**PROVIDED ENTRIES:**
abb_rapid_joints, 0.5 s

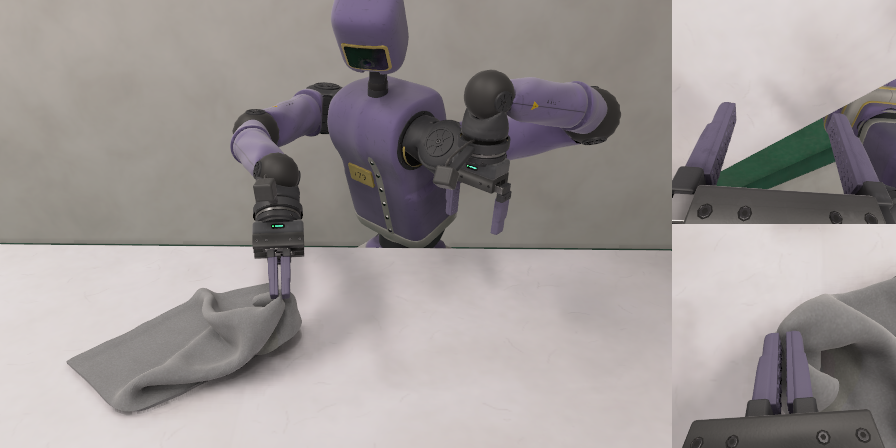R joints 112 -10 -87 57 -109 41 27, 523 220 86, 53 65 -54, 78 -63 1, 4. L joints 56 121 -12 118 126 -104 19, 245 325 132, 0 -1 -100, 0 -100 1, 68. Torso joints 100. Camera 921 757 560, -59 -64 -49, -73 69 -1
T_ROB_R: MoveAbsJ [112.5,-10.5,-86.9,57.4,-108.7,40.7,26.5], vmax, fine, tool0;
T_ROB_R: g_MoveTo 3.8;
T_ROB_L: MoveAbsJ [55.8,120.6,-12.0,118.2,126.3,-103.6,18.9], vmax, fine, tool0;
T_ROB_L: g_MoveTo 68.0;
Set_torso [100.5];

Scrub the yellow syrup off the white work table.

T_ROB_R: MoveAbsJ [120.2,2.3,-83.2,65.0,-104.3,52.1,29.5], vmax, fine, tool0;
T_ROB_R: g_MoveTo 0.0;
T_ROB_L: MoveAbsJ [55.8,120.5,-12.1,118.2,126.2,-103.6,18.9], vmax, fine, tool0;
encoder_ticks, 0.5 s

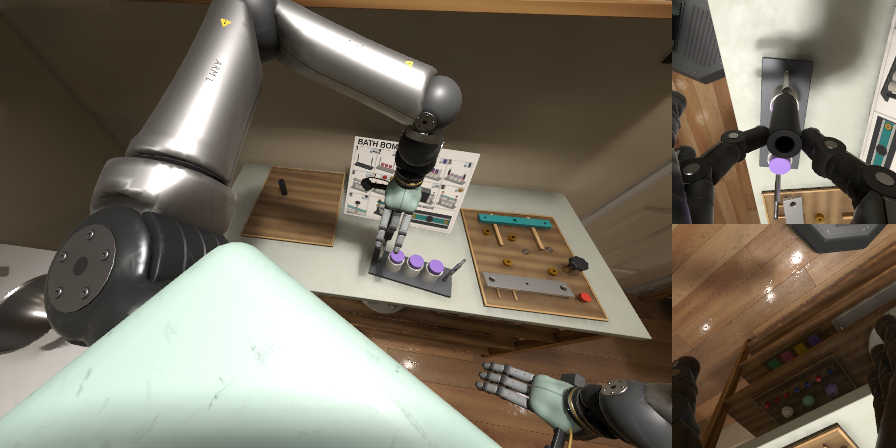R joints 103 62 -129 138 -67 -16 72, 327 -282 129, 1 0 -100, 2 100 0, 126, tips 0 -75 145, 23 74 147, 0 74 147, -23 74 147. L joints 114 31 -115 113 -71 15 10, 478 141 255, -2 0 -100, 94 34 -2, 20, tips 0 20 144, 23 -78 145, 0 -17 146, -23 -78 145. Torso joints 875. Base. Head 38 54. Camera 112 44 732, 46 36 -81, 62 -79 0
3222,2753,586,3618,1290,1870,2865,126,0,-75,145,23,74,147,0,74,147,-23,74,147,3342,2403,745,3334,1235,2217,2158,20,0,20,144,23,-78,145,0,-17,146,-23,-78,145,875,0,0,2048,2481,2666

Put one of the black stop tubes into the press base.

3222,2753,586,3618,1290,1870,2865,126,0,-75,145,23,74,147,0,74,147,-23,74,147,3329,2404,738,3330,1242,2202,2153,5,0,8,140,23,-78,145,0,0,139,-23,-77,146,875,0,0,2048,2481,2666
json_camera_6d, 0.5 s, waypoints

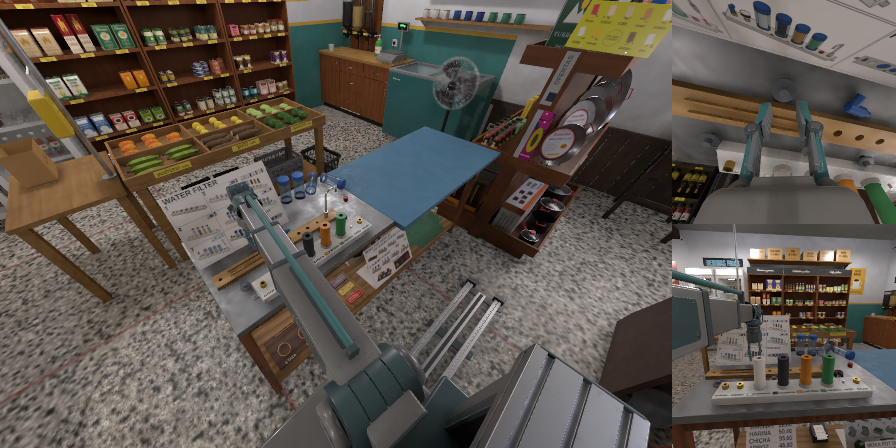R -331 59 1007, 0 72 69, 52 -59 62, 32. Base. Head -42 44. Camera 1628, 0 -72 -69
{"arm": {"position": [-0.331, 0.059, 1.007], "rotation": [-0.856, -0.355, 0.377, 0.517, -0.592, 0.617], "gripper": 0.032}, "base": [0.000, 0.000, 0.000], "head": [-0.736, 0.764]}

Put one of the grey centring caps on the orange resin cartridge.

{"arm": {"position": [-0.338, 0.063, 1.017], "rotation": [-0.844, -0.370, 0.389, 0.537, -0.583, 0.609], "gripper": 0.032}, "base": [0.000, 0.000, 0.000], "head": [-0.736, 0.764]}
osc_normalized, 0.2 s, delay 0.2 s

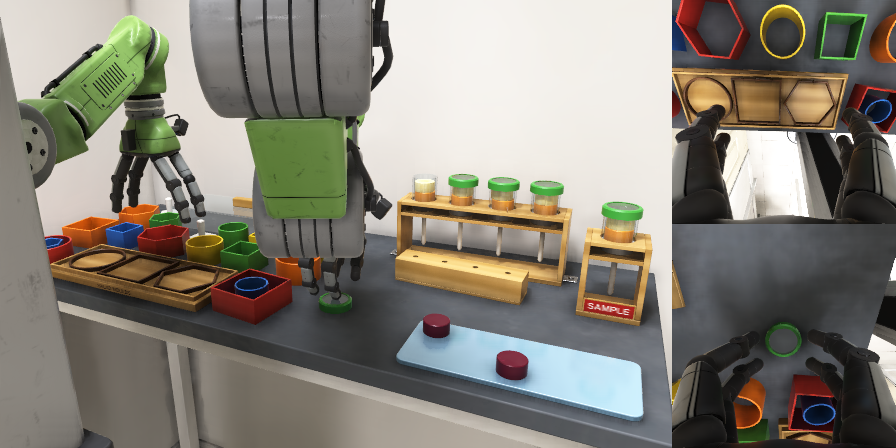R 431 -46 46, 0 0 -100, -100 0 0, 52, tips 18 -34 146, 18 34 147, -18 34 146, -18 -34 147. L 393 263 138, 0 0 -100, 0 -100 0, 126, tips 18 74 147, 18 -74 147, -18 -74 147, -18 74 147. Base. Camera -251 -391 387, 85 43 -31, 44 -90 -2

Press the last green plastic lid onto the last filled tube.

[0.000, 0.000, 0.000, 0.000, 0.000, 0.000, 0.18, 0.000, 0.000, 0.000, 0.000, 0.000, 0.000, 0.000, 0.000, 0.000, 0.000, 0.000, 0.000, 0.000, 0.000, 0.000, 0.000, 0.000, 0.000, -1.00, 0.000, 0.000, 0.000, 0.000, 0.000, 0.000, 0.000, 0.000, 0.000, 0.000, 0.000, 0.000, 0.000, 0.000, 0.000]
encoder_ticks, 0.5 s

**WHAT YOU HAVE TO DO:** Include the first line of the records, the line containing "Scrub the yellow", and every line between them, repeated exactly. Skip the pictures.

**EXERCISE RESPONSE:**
abb_rapid_joints, 0.5 s

R joints 112 -10 -87 57 -109 41 27, 523 220 86, 53 65 -54, 78 -63 1, 4. L joints 56 121 -12 118 126 -104 19, 245 325 132, 0 -1 -100, 0 -100 1, 68. Torso joints 100. Camera 921 757 560, -59 -64 -49, -73 69 -1
T_ROB_R: MoveAbsJ [112.5,-10.5,-86.9,57.4,-108.7,40.7,26.5], vmax, fine, tool0;
T_ROB_R: g_MoveTo 3.8;
T_ROB_L: MoveAbsJ [55.8,120.6,-12.0,118.2,126.3,-103.6,18.9], vmax, fine, tool0;
T_ROB_L: g_MoveTo 68.0;
Set_torso [100.5];

Scrub the yellow syrup off the white work table.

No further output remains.